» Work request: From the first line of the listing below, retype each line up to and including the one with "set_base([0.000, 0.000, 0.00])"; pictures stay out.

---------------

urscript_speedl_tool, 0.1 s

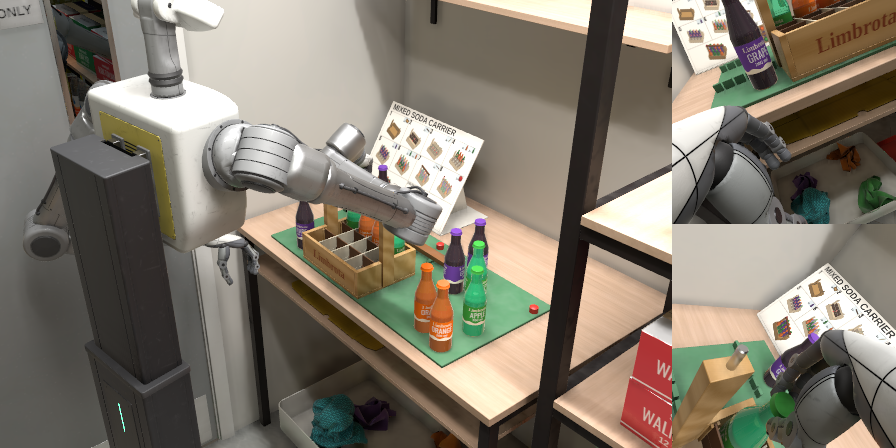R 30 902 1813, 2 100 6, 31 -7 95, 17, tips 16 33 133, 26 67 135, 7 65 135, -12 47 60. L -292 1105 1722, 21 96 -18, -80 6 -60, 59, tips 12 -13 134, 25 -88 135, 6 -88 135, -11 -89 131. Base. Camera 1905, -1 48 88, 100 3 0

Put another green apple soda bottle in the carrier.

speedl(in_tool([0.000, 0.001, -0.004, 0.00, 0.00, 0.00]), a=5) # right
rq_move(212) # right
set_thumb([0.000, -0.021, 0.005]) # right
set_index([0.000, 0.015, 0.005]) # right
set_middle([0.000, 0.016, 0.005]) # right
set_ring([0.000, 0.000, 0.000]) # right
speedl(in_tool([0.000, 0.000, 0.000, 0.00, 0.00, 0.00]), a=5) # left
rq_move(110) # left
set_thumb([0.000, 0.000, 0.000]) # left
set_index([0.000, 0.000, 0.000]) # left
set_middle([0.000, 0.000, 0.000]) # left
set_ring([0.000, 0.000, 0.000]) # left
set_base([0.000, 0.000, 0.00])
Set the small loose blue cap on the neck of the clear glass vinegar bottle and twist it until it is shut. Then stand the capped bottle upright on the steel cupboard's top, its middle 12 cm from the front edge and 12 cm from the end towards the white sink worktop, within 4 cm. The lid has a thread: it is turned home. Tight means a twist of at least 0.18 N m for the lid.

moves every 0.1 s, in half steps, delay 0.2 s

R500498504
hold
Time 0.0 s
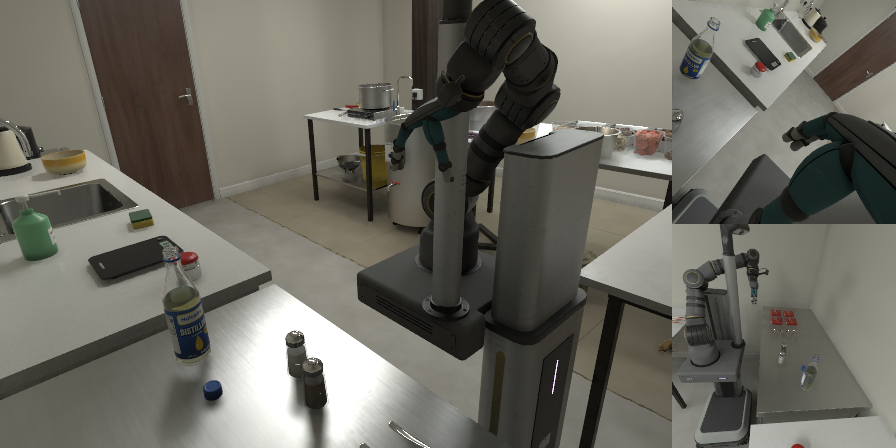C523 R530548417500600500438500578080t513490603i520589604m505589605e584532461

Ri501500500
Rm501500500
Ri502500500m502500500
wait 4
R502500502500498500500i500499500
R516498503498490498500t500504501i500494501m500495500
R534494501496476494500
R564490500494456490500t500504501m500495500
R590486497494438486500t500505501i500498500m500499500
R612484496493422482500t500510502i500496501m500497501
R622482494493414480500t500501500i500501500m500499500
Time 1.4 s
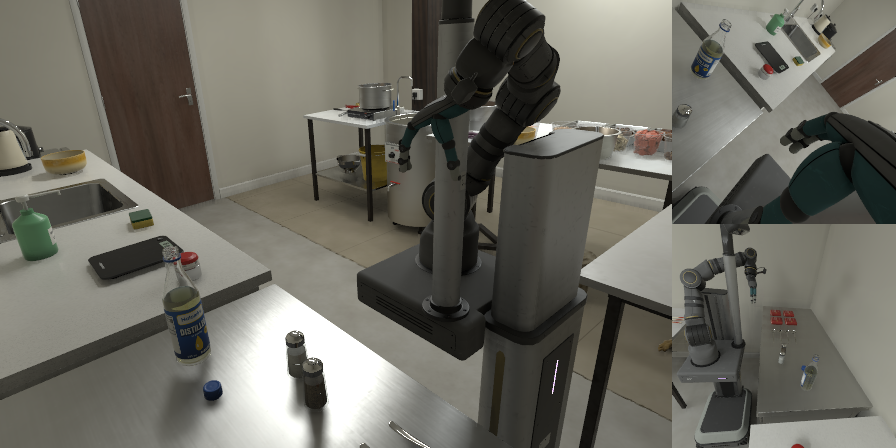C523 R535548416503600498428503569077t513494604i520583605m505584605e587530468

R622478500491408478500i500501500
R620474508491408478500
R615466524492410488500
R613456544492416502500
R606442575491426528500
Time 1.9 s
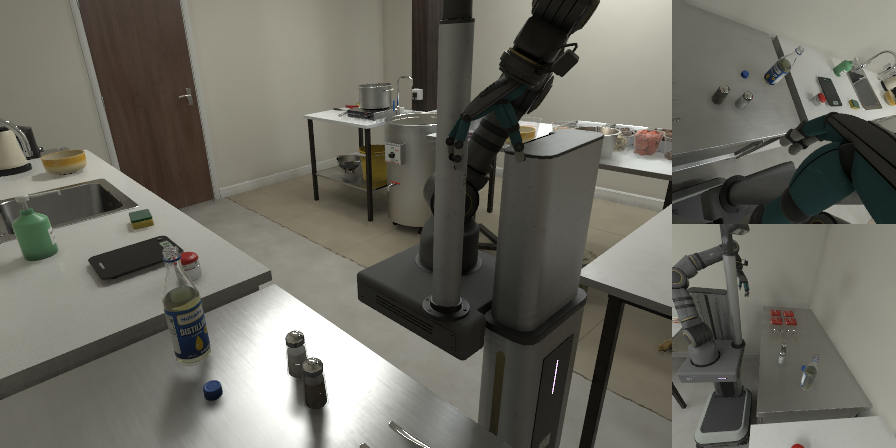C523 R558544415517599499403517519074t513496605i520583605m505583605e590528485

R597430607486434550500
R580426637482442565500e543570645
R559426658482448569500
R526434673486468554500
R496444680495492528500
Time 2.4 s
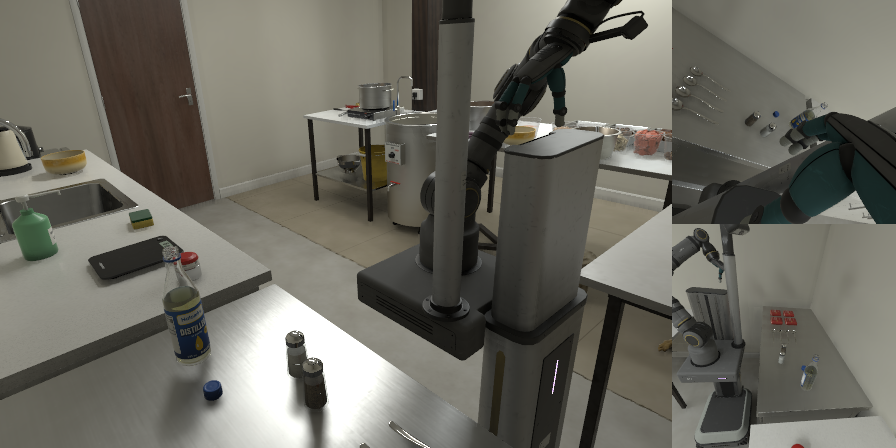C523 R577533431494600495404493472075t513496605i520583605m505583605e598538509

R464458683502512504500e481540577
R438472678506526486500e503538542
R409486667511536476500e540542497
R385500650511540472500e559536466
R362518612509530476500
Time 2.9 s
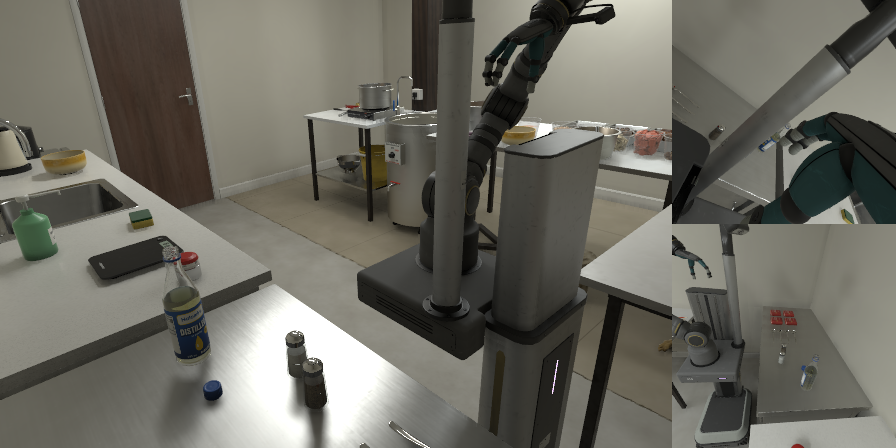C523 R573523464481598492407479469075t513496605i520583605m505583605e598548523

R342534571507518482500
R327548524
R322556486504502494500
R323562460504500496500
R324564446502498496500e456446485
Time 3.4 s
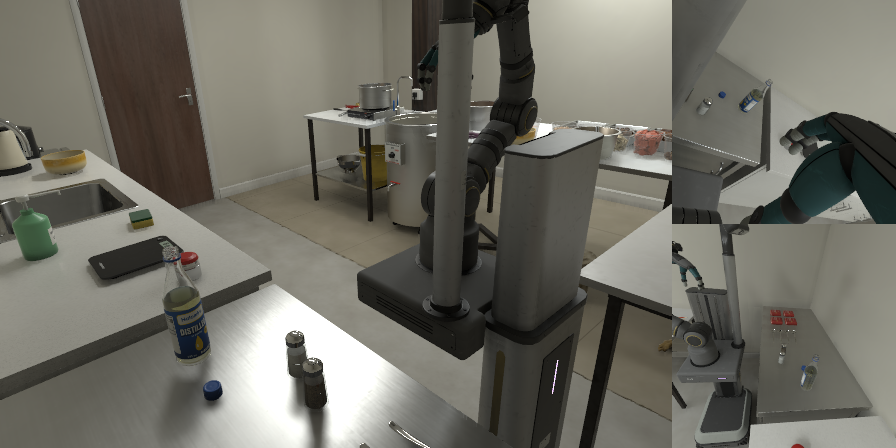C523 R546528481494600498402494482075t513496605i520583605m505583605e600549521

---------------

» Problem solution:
urscript_speedl_tool, 0.1 s

R 30 902 1813, 2 100 6, 31 -7 95, 17, tips 16 33 133, 26 67 135, 7 65 135, -12 47 60. L -292 1105 1722, 21 96 -18, -80 6 -60, 59, tips 12 -13 134, 25 -88 135, 6 -88 135, -11 -89 131. Base. Camera 1905, -1 48 88, 100 3 0

Put another green apple soda bottle in the carrier.

speedl(in_tool([0.000, 0.001, -0.004, 0.00, 0.00, 0.00]), a=5) # right
rq_move(212) # right
set_thumb([0.000, -0.021, 0.005]) # right
set_index([0.000, 0.015, 0.005]) # right
set_middle([0.000, 0.016, 0.005]) # right
set_ring([0.000, 0.000, 0.000]) # right
speedl(in_tool([0.000, 0.000, 0.000, 0.00, 0.00, 0.00]), a=5) # left
rq_move(110) # left
set_thumb([0.000, 0.000, 0.000]) # left
set_index([0.000, 0.000, 0.000]) # left
set_middle([0.000, 0.000, 0.000]) # left
set_ring([0.000, 0.000, 0.000]) # left
set_base([0.000, 0.000, 0.00])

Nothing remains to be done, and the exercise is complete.